6. Interaction Design, Communication, and Human Factors
- Persona and Communication Quality: Rule-based conversational Doctor Agents can boost perceived trust and acceptance by mimicking human physicians’ linguistic markers—empirically shown to enhance intimacy and trust relative to control or family-persona agents in user studies, even without deep technical automation (Hwang et al., 2021).
- Multimodal and UI Features: Several agents employ avatars, multiple input/output modalities (voice, gesture, text, click-based anatomical selection), and fallback dialogue hierarchies to humanize interaction, improve adherence, and cover non-clinical topics (Yan et al., 2021, Torkestani et al., 1 Feb 2025).
- Language and Cultural Adaptation: Prompt-optimized multi-agent systems like Dr.Copilot support real-time qualitative evaluation and communication feedback for doctor–patient interactions in low-resource languages such as Romanian (Niculae et al., 15 Jul 2025).
7. Socio-Cognitive and Reflexive Modeling
- Social Structure Modeling: Beyond pure diagnostic reasoning, some simulations explore the embedding of Doctor Agents in cognitive social structures reflecting social-tie weighting, reflexive confidence updates, and feedback loops from network reputation, closely reflecting phenomena observed in real medical communities (Majumder, 2024).

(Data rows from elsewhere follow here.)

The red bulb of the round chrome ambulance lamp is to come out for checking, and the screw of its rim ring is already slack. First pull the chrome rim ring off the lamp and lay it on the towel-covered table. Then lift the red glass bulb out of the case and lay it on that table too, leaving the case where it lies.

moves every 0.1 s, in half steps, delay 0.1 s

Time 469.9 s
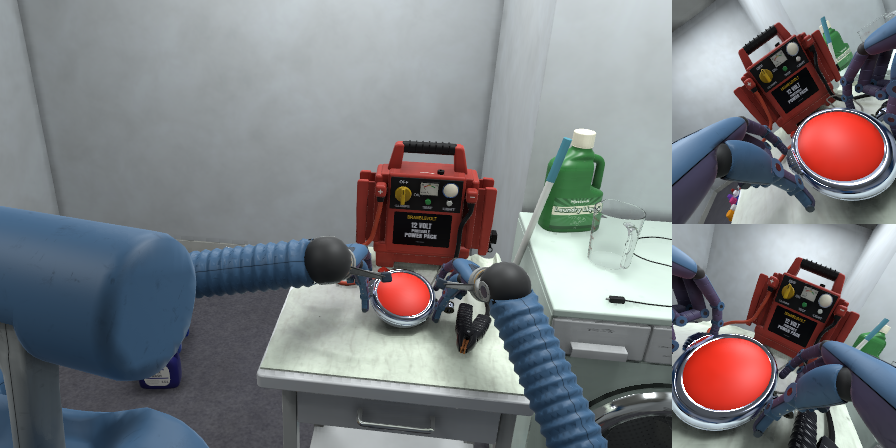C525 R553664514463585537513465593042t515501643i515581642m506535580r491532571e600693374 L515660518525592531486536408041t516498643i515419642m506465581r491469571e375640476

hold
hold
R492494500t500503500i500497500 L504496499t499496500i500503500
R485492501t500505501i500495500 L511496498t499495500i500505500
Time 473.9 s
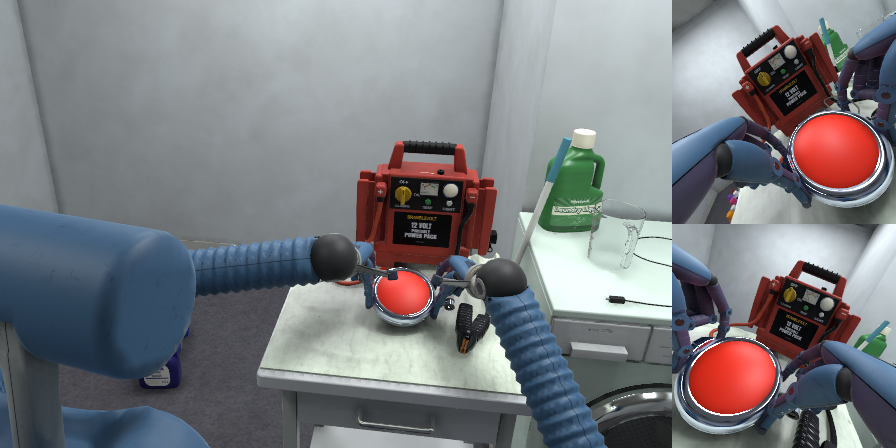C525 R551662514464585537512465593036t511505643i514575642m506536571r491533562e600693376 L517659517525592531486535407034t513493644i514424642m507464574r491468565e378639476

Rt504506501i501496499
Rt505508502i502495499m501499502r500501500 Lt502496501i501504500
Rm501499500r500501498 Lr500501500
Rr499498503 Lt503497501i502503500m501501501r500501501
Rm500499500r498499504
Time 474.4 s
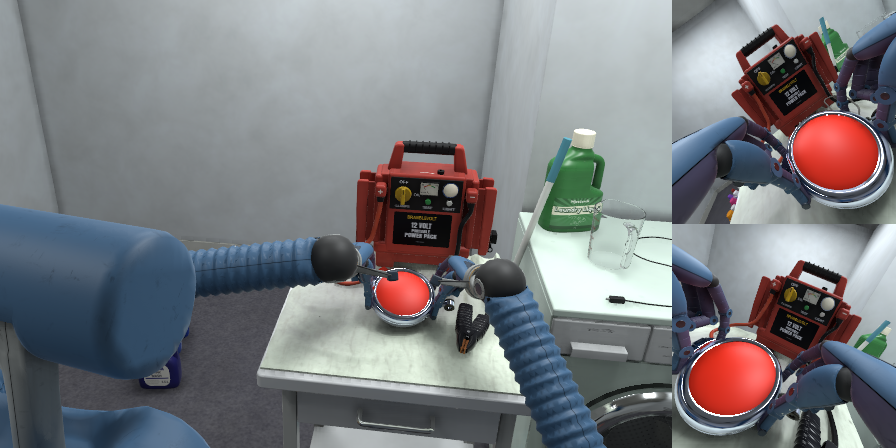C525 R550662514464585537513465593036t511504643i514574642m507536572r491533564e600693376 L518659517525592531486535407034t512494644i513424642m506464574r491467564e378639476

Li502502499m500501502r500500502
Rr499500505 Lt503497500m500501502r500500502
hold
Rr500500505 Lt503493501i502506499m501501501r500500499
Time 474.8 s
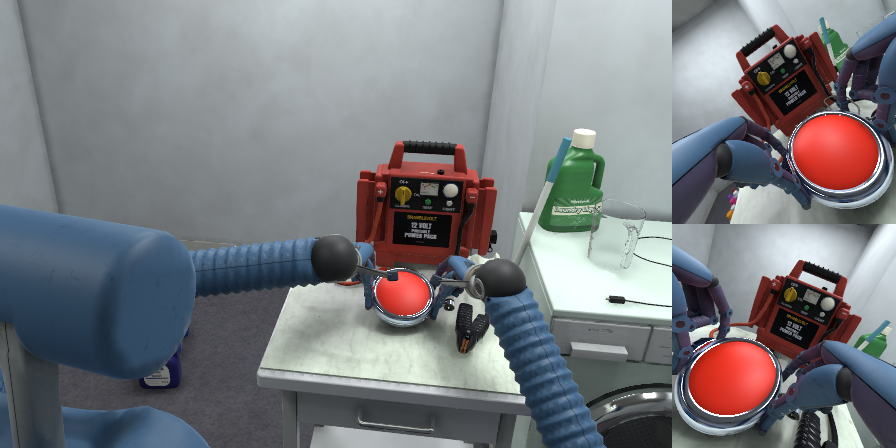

- Evolution and Agent-Based Simulation: Simulacra such as Agent Hospital implement agent evolution entirely through memory augmentation and reflection without parameter fine-tuning, enabling rapid scaling and curriculum adaptation across tens of thousands of simulated patient interactions (Li et al., 2024).
In summary, the Doctor Agent paradigm fuses sequential interactive dialogue, modular and team-based reasoning, tool integration, robust data pipelines, and sophisticated consensus and reflection mechanisms to emulate and potentially scale key aspects of clinical expertise. These systems are now evaluated via multi-dimensional, scenario-based benchmarks under safety, robustness, and communication metrics closely aligned with real-world clinical competence (Schmidgall et al., 2024, Gong et al., 29 Sep 2025, Kozlova et al., 26 Mar 2026, Bashir et al., 1 Dec 2025). State-of-the-art instantiations involve dynamic adaptation, explicit safety layers, and ablation-tested architectures that ensure both high diagnostic correctness and pragmatic clinical efficacy.